I am a big fan of slow-cooking cuts of meat on the Big Green Egg: pork shoulder, brisket, chuck roast – all those tough, inedible cuts that magically transform into tender treats when subjected to six hours at 225, with the fat rendering down to provide moisture and a flavor bath.

I say that as prologue: I was skeptical of the InstaPot when it first was described.

But last night, dinner plans out fell through, and I did the following:

Took 5 pounds of chuck roast
1 cup of water
1 envelope of Lipton Onion Soup
1 envelope of instant gravy
1 envelope of ranch dressing mix

Tossed all that into the IP, set it for 2 hours on “Meat,” and came back 2 1/2 hours later to a delicious, tender, pot roast.

Prep time: 2 minutes.

We live in the future, as far as I’m concerned. Maybe the smoky taste wasn’t there (I bet I could have bought liquid smoke, though!) but the ease of the cook can’t be beat.
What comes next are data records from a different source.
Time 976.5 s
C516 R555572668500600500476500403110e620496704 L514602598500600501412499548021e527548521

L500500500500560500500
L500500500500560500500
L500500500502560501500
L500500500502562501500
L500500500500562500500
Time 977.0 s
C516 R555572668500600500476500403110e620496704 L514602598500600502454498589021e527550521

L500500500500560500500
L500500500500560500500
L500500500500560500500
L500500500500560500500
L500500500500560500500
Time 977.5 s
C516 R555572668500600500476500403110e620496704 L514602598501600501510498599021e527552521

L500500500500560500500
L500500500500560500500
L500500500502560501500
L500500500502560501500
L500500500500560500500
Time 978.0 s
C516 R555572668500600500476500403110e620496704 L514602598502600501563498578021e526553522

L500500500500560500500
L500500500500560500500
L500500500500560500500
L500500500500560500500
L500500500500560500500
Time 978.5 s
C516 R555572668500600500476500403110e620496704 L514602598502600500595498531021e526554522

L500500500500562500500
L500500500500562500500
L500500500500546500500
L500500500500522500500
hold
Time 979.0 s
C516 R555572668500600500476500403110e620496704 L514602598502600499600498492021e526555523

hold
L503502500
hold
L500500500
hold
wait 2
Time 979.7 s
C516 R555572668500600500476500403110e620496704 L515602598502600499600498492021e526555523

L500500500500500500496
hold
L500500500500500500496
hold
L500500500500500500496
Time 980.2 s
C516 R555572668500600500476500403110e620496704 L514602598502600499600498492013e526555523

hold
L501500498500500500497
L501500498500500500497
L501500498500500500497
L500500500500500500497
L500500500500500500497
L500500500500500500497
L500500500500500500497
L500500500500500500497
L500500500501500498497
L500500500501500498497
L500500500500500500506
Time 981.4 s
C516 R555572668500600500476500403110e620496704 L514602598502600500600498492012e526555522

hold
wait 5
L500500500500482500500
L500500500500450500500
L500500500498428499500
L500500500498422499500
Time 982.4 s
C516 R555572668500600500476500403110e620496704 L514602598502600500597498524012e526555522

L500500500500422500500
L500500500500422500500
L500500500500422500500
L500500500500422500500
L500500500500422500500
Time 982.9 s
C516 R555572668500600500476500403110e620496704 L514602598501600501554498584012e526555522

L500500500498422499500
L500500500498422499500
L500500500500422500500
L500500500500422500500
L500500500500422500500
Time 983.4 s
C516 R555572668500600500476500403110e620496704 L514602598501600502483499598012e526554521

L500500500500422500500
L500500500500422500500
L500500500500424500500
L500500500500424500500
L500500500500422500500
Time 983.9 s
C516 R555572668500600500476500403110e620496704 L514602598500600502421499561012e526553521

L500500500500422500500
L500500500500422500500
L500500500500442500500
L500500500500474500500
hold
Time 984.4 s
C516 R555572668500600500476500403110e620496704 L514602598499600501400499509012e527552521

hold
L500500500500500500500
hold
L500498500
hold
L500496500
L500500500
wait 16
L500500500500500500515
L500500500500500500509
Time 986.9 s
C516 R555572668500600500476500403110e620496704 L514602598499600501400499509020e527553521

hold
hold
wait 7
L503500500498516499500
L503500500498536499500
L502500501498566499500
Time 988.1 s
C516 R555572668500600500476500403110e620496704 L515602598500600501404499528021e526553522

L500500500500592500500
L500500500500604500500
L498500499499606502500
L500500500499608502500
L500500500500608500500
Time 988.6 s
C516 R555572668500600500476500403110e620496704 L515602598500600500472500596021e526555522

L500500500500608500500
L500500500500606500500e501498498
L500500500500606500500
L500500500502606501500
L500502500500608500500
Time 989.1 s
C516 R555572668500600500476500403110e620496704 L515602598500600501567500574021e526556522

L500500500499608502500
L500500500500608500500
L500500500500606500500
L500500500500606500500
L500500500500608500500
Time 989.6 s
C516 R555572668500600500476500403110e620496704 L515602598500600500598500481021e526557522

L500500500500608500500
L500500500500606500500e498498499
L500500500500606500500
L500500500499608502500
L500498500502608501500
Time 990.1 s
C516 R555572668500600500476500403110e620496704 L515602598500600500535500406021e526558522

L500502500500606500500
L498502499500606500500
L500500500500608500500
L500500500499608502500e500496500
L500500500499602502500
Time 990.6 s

Further update – the replacement has been working fine. I mostly use it to brew stock and cook beans.

The thing I like most about it is the “set it and forget it” aspect. I can throw all the stock ingredients into the instant pot, tell it to cook, and walk away. I don’t have to fiddle to get the stove to just barely simmer, and I don’t have to stay home (or awake) to supervise. When it finishes, it holds the food on “warm” indefinitely, so if the broth finishes but it’s late enough that I don’t want to strain it before bed, it is happy to sit overnight. (or until tomorrow night.) Similarly, I can start chili or split pea soup when it happens to be convenient to do so, and serve it at supper time, without needing to pay attention to it in-between.

It is also pretty easy to clean.

The thing I like least about it is that we don’t have enough electrical outlets, so I need to unplug the toaster to use it, and sometimes forget to plug the toaster in again. The toaster isn’t obvious about not being “on” when it’s unplugged.

The other thing I don’t like is how much counter space it takes up. But I like it enough to keep it.

Being single, I have a 3-quart, and I LOVE it. Yeah, the gasket absorbs odors, so I got an extra one (shipping is free, no less) and store them in the freezer in bags labeled “sweet” and “savory”.

My favorite use for it is cooking pasta. It actually takes less time, and is great during the summer because it doesn’t steam up the kitchen; however, one thing I’ve learned is that you will need more liquid than you think you will. If I dump in a jar of spaghetti sauce, I fill the jar about half-full of water, shake it up, and pour that in too. It doesn’t dilute the flavor, and you do need extra water so it will reach pressure.

Oh yeah, that’s the other thing I like about it. It’s really well insulated, so it doesn’t heat up the kitchen.